Samorządy niezbyt chętnie sięgają po dopłaty z funduszu, bo dofinansowanie można dostać tylko na jeden rok. Jak wyjaśniał w reportażu "Rozkład" Łukasz Dudzic, radny gminy Bobrowice, powodem jest fakt, że program dopłat ma być co roku aktualizowany. "Żaden samorząd, nie mając zaplecza finansowego, nie odważy się na budowę jakiegokolwiek systemu transportu, nie wiedząc, co się wydarzy w przyszłym roku i jak będzie finansowany" – mówił Dudzic. Problem ten ma rozwiązać przygotowana przez Ministerstwo Infrastruktury ustawa, która czeka na podpis prezydenta: przewiduje możliwość podpisywania umów na okres do 10 lat. W trakcie prac nad ustawą Sejm nie zgodził się jednak na zwiększenie maksymalnego, rocznego limitu wydatków z budżetu państwa na dofinansowania z 400 do 900 mln zł.

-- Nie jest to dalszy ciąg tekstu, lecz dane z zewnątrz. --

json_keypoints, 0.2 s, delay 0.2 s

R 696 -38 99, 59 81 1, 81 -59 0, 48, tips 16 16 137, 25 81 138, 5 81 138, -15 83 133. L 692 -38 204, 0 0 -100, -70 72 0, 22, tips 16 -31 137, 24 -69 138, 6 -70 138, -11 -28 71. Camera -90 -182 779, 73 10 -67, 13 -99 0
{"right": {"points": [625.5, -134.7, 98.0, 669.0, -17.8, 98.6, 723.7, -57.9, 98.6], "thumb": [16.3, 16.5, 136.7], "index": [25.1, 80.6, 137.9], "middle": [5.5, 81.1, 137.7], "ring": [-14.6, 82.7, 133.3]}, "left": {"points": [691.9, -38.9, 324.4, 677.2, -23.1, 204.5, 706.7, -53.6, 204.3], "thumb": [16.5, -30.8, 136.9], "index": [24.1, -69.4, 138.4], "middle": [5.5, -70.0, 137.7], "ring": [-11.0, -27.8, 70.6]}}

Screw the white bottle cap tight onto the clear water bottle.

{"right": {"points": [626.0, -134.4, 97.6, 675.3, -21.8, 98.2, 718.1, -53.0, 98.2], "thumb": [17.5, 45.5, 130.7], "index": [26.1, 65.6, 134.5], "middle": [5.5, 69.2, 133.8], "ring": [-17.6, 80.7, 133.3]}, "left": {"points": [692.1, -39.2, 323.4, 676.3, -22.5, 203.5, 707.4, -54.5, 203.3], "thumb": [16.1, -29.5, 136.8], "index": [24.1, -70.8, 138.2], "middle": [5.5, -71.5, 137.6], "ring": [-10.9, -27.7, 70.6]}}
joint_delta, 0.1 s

Eksperci, z którymi rozmawiała Ewa Szymańska z TVN24, punktowali podobne problemy. "Linii autobusowych może być wiele, natomiast kluczowe tutaj jest pytanie o pracę przewozową, która jest wykonywana, a sądząc po kilometrażu, niestety ten rozwój nie następuje, a następuje regres" - oceniła Iwona Budych ze Stowarzyszenia Wykluczenie Transportowe.

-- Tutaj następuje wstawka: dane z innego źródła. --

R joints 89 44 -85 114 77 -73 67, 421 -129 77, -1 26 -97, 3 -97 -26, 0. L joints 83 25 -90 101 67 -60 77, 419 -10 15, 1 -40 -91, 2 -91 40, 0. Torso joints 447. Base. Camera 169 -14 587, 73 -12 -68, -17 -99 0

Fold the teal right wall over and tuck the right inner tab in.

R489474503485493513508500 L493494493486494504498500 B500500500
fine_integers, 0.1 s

"Najpierw 800 mln rocznie, obecnie miliard, bez zmian systemowych, bez pomysłu, jak ta komunikacja ma być zorganizowana, bez wymienienia dziurawego wiadra na normalne sprawne wiadro. To nie jest nic zaawansowanego, cały czas będziemy lali wodę do dziurawego wiadra" - ocenił dr Michał Wolański z Instytutu Infrastruktury, Transportu i Mobilności Szkoły Głównej Handlowej.